6.) Get back into Super Mario Kart and begin Time Trialling again- literally have no desire to do this and I’m gonna write a post about it 😦
7.) Update my blog frequently and attempt to grow an online presence- famous last words, right?
Now, by expressing my disappointment in myself and poking fun at my lack of desire to do all the above things, I am NOT saying that I am ashamed of myself or that I haven’t been as productive with my time as other people. Yes, I may not have carried out these arguably important tasks in my current life situation. But, what is so important is that even though I didn’t do these things and it would’ve been helpful if I had, my time during lockdown was by no means poorly spent. I’ve used these past five months to reconnect with my creative side. I’ve used these past five months to respect and worship my body. I’ve used these past five months to spend time with my family and think about what I truly want from my life.

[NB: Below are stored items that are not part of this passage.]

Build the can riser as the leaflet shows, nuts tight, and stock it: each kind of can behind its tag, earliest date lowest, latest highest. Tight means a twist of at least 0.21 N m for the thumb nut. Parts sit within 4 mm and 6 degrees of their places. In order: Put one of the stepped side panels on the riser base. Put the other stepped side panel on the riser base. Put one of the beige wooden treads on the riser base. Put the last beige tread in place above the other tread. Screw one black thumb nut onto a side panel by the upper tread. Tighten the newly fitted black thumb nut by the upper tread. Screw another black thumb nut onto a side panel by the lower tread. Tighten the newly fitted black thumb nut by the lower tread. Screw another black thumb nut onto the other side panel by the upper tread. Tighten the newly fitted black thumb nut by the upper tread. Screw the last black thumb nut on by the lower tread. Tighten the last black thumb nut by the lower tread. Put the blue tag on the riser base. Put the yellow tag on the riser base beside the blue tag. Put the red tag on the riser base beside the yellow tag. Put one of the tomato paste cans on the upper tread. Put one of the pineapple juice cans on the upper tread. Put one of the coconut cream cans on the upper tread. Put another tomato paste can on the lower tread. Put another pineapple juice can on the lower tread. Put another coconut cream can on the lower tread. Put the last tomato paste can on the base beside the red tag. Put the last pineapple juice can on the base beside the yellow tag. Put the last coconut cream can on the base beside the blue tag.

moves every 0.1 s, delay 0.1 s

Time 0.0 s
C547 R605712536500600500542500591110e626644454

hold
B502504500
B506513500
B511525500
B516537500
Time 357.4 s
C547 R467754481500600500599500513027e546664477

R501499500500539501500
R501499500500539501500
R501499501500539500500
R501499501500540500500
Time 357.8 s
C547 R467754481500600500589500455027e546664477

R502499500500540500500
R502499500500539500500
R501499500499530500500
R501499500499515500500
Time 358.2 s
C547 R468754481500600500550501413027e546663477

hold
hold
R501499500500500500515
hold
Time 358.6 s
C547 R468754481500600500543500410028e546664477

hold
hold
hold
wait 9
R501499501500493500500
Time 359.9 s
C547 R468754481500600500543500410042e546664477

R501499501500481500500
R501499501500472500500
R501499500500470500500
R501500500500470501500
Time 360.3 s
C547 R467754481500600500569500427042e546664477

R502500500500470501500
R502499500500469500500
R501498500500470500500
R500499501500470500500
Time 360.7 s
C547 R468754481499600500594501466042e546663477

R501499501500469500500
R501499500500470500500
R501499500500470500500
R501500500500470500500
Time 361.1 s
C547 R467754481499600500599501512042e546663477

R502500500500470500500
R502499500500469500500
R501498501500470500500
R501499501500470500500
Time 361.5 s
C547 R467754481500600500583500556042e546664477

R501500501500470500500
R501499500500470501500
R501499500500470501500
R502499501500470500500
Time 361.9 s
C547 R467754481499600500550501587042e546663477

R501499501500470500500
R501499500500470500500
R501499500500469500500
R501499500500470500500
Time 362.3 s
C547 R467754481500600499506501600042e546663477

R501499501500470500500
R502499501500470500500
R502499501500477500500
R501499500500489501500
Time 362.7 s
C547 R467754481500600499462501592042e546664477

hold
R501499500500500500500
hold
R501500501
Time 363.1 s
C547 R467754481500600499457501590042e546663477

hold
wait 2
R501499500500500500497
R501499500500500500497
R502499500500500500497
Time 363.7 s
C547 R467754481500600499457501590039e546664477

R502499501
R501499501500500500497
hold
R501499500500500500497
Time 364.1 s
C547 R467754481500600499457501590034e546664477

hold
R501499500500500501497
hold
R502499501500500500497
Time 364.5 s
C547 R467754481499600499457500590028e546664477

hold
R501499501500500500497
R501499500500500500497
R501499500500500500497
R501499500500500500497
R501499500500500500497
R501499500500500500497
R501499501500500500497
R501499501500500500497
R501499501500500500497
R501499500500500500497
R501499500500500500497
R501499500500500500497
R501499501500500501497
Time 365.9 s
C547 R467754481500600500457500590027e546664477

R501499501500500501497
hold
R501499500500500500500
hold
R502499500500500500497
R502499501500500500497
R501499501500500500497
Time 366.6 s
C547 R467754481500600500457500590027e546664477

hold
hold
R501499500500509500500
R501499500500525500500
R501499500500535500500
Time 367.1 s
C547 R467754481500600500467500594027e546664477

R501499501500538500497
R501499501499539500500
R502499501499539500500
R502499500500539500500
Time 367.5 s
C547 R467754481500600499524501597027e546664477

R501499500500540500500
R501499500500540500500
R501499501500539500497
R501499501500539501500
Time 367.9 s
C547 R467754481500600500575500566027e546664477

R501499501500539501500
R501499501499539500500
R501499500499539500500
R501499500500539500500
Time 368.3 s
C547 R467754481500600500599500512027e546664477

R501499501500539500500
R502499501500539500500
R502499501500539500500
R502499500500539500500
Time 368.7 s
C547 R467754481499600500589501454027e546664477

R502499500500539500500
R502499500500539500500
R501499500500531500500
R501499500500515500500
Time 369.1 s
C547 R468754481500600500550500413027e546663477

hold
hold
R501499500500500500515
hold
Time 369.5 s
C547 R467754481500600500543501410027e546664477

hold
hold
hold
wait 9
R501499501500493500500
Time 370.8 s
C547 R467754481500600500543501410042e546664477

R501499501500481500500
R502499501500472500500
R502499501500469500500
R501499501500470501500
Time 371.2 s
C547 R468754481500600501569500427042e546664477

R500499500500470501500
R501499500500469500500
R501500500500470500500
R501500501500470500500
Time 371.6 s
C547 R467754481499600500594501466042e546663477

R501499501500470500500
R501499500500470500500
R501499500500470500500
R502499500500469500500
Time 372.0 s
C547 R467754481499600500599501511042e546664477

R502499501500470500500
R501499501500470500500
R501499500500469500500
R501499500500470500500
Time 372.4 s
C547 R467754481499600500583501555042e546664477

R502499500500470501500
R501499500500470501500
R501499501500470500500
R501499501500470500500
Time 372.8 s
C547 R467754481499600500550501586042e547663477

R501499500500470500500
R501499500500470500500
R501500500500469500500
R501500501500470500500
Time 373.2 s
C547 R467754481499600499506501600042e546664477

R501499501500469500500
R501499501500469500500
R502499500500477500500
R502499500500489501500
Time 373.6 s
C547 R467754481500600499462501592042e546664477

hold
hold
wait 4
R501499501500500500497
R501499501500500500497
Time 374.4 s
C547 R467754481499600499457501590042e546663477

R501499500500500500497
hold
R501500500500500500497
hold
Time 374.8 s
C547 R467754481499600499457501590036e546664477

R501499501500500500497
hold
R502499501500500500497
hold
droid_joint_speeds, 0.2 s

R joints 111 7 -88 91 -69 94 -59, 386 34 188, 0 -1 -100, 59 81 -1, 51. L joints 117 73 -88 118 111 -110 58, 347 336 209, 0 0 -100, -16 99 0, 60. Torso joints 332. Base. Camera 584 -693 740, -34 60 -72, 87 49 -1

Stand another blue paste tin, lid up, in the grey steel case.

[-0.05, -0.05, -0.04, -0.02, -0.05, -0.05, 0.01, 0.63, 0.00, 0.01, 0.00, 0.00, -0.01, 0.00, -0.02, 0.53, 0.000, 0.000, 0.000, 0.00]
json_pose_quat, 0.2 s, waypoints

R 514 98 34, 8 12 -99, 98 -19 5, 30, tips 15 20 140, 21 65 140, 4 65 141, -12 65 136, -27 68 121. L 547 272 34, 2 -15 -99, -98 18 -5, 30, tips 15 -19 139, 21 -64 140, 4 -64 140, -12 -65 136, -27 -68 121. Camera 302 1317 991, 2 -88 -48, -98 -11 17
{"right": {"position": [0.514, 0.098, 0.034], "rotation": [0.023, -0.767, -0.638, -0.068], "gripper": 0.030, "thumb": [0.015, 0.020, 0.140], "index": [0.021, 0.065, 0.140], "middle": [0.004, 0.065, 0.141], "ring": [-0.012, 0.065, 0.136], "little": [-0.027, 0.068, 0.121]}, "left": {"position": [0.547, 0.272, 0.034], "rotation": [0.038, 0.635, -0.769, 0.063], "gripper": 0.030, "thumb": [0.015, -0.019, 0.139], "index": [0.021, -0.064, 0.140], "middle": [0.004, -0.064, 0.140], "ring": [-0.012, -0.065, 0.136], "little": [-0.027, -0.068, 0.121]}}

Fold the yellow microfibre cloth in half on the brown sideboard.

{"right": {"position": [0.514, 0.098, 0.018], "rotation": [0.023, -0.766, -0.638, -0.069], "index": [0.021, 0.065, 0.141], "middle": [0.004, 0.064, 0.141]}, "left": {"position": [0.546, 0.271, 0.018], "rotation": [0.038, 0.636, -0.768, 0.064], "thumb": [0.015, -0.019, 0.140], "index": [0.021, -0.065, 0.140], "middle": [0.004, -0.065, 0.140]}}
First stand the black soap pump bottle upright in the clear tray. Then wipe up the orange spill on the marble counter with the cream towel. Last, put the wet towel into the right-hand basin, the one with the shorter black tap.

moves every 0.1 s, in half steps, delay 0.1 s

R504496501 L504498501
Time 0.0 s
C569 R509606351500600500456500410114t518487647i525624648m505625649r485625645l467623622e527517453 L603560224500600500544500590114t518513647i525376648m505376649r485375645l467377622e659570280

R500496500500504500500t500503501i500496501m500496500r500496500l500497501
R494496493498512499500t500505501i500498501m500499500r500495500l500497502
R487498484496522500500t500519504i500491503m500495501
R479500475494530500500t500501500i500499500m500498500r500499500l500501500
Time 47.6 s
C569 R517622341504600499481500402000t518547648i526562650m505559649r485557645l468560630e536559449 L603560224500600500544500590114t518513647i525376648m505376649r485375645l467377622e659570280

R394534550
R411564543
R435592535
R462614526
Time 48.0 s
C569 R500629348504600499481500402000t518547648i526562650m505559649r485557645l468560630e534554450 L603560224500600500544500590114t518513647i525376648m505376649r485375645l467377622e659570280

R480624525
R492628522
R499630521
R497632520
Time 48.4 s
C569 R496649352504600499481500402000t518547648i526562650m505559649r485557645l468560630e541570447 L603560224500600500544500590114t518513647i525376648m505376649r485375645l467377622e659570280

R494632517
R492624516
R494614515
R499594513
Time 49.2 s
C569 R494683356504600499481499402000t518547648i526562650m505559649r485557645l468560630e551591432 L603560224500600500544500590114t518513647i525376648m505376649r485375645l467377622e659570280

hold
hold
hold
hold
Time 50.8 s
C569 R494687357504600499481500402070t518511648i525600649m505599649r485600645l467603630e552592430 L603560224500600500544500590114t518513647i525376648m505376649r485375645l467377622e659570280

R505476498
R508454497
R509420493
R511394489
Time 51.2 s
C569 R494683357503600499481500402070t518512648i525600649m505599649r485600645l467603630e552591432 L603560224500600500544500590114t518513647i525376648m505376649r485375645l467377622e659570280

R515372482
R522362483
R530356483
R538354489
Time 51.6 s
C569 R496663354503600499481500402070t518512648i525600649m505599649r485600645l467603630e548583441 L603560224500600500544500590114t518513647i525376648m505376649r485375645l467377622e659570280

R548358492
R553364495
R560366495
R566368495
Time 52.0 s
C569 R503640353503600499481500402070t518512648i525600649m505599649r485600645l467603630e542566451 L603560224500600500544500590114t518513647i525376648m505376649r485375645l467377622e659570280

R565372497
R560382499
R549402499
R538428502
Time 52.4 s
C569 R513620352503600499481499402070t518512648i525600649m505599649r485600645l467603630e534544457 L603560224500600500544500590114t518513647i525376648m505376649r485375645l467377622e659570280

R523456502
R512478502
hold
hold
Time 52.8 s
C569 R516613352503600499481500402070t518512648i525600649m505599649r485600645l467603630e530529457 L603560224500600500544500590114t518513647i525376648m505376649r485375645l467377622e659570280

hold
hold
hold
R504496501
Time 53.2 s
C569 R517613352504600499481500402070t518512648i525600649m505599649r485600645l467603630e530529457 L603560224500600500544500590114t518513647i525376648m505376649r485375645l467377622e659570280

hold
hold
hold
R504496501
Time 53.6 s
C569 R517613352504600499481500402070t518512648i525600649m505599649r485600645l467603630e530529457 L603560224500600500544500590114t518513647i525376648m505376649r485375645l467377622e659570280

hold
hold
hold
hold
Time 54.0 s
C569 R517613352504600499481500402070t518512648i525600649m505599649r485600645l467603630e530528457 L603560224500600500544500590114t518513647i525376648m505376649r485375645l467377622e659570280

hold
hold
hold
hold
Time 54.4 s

To many people, I may have wasted my time and will live to regret it later; but I don’t think so. How could I regret reaching a crossroads and making decisions that have since made me feel good? For someone who always religiously wrote lists and forced herself to tick off every entry even at the behest of her mental health and own enjoyment, I believe that lockdown has taught me that I don’t have to live like this. I don’t have to always say yes to everyone, even when it hurts me. I don’t have to be shut away from the world and refuse to live for today, or just live at all. There is no denying that I do have a long way to go; that’s completely inevitable. However, the fact that I even have the smallest shred of optimism amidst the dark clouds in my mind proves to me that I have, I can, and I WILL make progress.